The workers are required to pay the dues under a contract that was drafted by a mediator under a controversial 2003 mandatory mediation law.
“[T]he dream of farm workers using democratic processes to choose their own future has become a nightmare for Ms. Lopez and her fellow workers whom the [California Agricultural Labor Relations Act] is designed to protect,” Anthony Raimondo, an attorney representing Lopez, wrote in a court document.
The union claims Gerawan has a “long history of egregious labor law violations” and the Nov. 5 decertification vote should be vacated because of election fraud.
According to the union, the mediated contract will pay most Gerawan employees about $1,074 in additional compensation retroactive to July 2013 and “many millions of dollars for workers over its duration.”

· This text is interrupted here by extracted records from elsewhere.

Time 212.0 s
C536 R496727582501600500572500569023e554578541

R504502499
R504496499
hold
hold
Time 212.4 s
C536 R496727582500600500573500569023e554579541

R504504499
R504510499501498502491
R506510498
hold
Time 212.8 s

“Gerawan Farming … epitomizes the agricultural industry’s ongoing, entrenched resistance to unionization,” UFW spokesman Marc Grossman told MintPress.

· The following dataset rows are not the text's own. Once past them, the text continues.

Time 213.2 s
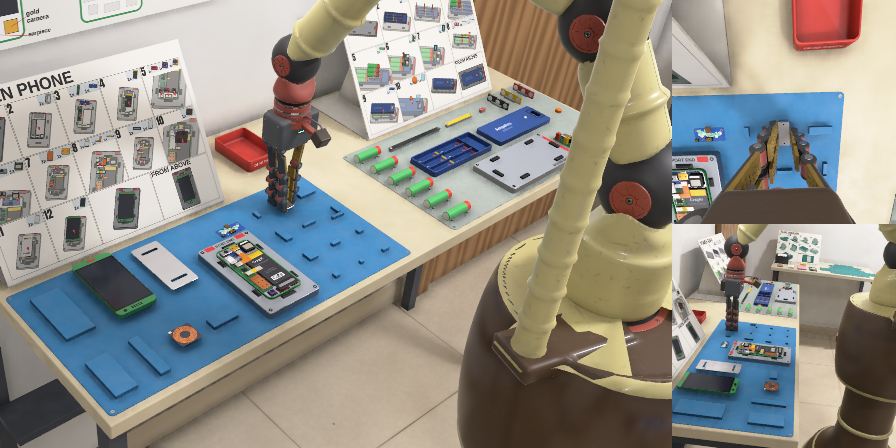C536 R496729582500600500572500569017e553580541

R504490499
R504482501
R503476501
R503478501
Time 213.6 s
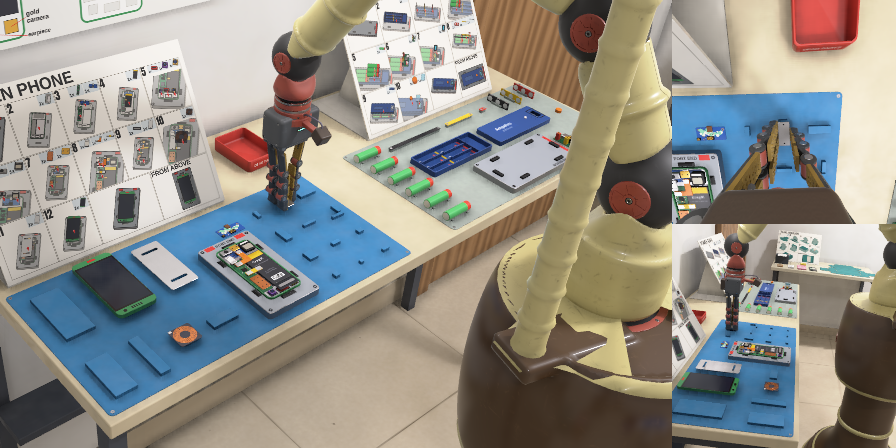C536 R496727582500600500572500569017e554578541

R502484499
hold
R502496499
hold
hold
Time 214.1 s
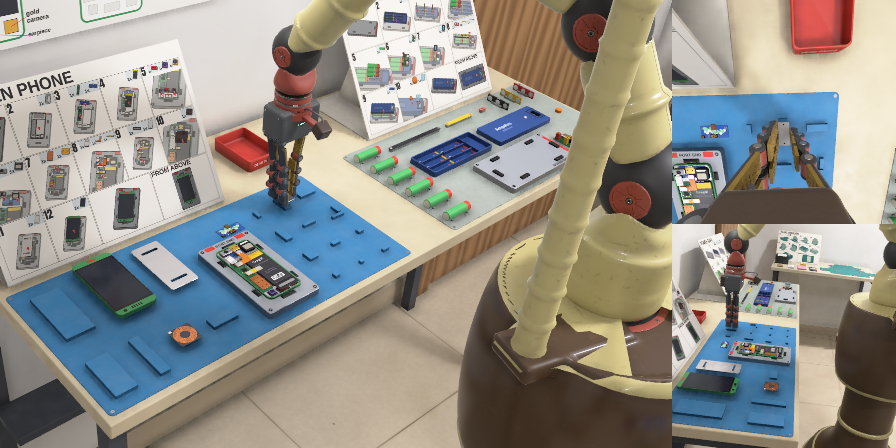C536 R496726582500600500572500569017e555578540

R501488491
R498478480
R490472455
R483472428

What has Gerawan, other growers and some labor lawyers most concerned, however, is that the Agricultural Labor Relations Board appears to have sided with the union. In a case scheduled to be heard by a Fresno, Calif., judge on May 27, the board, which is responsible for enforcing the state’s Agricultural Labor Relations Act, is seeking a court order that would force Gerawan to implement the mediated contract.
Gerawan has launched a legal counter-attack, filing a petition that asks an appeals court to declare the mandatory mediation law unconstitutional or that the board exceeded its authority in imposing a collective bargaining agreement on the company.

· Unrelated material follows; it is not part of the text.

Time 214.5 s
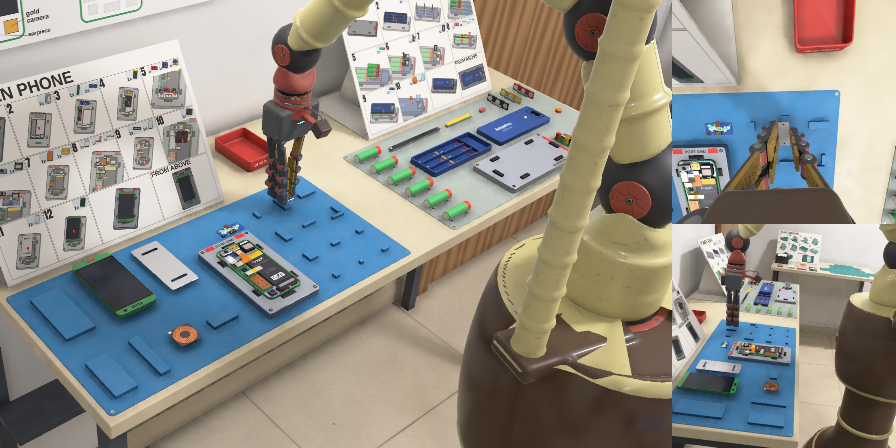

“The very agency that was designed to protect [farmworkers] and bring peace to the fields has completely abdicated that role and is now actually against farmworkers,” Dan Gerawan, president of Gerawan Farming, told MintPress.
Legacy of Chavez
Silvia Lopez has worked in California’s Central Valley for Gerawan since 1998, picking peaches in its vast orchards for $10 an hour. The family-run company also grows nectarines and plums and employs as many as 12,000 people over the course of a year.
Like the vast majority of her co-workers, Lopez wasn’t around when the UFW was certified at Gerawan. And she doesn’t see why after its lengthy absence, it should now be allowed to represent her.
“There is no new thing that they offer,” she said. “It feels like they still think they’re in the 1960s when Cesar Chavez was fighting for [farmworkers’] rights.”
Chavez’s signature achievement, the Agricultural Labor Relations Act, was passed in 1975. He died in 1993 and, to some, the UFW has been trading on his legacy ever since amid declining membership. According to a recent regulatory filing, it only has 4,200 members out of a total agricultural labor force in California of some half a million.
Donors are “sympathetic to the legacy of Cesar Chavez,” Raimondo, Lopez’s attorney, told MintPress, noting that most of the UFW’s income comes from donations rather than dues.
Chavez himself led the drive for union representation at Gerawan, intervening after another union initially filed for an election. It isn’t clear why the union walked away from Gerawan a few years after being certified. According to the UFW, contract talks broke down in 1995 after a Gerawan executive said, “I don’t want the union and I don’t need the union.”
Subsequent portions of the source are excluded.